Tuesday, December 31, 2013

What Do We Mean by the Humanities?

The lack of interest in studying the humanities is the  reason for the many crises in society today, according to a professor emeritus writing in the Kyeongyang magazine. He even fears to read the newspapers, he says, with their many tragic tales of human  suffering. Why the many suicides, the break up of families and the other problems of society which are reported on a daily basis? The bonds that bind the members of a family--love, trust, understanding, sacrifice-- are, he says, as slippery as sand, difficult to hold on to, as we pursue worldly goods and honors.

He quotes Pope Francis: "The crisis is not a crisis of finances, or of culture but  the crisis of being humans. Persons have fallen into crisis; we are destroying ourselves." The professor lists the many reasons he feels that these words speak the truth. Our culture should be helping us to attain a fuller life; however, money and ideology  are putting on their armor and facing each other with violence.

We know what is happening to our environment: the waste products of industrialization have contaminated our ground, our water, our atmosphere, and is causing the disappearance of many animal species. Nietzsche is quoted as saying that humankind will remain as a useless virus on the face of the earth. There are those that agree with him, says the professor. These are just a few of the negative results of our material development.

Our culture is changing us, and not for the better. The professor divides our history into four periods: the ancient, the middle ages, the modern, and the present period. Each period had a particular method of education. The ancient Greeks and Romans aimed at bringing about a unity of mind and body, the cultivation, disciplining and improvement of the self.

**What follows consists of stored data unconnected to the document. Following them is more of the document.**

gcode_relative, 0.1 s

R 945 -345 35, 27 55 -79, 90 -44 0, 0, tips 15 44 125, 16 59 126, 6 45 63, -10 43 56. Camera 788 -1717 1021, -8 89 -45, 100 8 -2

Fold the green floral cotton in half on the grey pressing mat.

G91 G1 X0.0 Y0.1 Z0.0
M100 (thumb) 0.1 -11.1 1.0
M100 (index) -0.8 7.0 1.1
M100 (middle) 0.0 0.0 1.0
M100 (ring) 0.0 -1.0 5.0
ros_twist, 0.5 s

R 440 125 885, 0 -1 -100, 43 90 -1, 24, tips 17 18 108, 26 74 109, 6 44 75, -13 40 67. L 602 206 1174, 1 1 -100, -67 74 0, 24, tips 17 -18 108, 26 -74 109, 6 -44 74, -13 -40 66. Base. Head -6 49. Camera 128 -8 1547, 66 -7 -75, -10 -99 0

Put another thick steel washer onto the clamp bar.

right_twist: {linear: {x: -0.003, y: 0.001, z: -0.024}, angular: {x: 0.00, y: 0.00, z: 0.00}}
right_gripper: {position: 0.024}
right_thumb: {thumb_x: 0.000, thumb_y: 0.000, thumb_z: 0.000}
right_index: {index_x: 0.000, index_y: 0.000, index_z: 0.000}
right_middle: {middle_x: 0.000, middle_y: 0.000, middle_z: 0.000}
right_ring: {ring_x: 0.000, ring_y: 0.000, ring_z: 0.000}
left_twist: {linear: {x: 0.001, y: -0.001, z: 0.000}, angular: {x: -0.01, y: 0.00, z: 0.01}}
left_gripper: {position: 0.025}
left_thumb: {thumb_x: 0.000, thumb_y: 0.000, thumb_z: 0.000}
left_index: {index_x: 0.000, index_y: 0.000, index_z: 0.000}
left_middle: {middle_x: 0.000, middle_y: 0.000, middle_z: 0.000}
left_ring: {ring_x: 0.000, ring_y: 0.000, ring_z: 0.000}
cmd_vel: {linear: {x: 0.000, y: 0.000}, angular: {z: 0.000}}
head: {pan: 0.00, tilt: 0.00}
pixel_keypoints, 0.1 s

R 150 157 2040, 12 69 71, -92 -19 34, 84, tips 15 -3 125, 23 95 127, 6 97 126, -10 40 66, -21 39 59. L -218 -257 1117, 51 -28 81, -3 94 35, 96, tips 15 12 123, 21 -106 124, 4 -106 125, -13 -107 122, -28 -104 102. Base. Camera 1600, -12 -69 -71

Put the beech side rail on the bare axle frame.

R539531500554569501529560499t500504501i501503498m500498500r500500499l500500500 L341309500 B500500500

During the middle ages, there was an emphasis away from attending to the needs of the individual to focusing more on achieving a relationship with God and religion. On the way to God, we are, he says, pilgrims in pursuit of understanding with faith, building character as we endeavor to lead a life of faith. 

During the modern era, Europe went through great changes. The fighting among Christians brought about a devastation that brought despair to the lives of many. We went from God being the center of our lives to placing humanity once again in the center. With the Renascence, there was a return to the ancient times of the Greeks and Romans, and a desire to rebuild the dignity of the person with humanism. This was the beginning of the study of the humanities in college, and those who championed this method of study were called humanists.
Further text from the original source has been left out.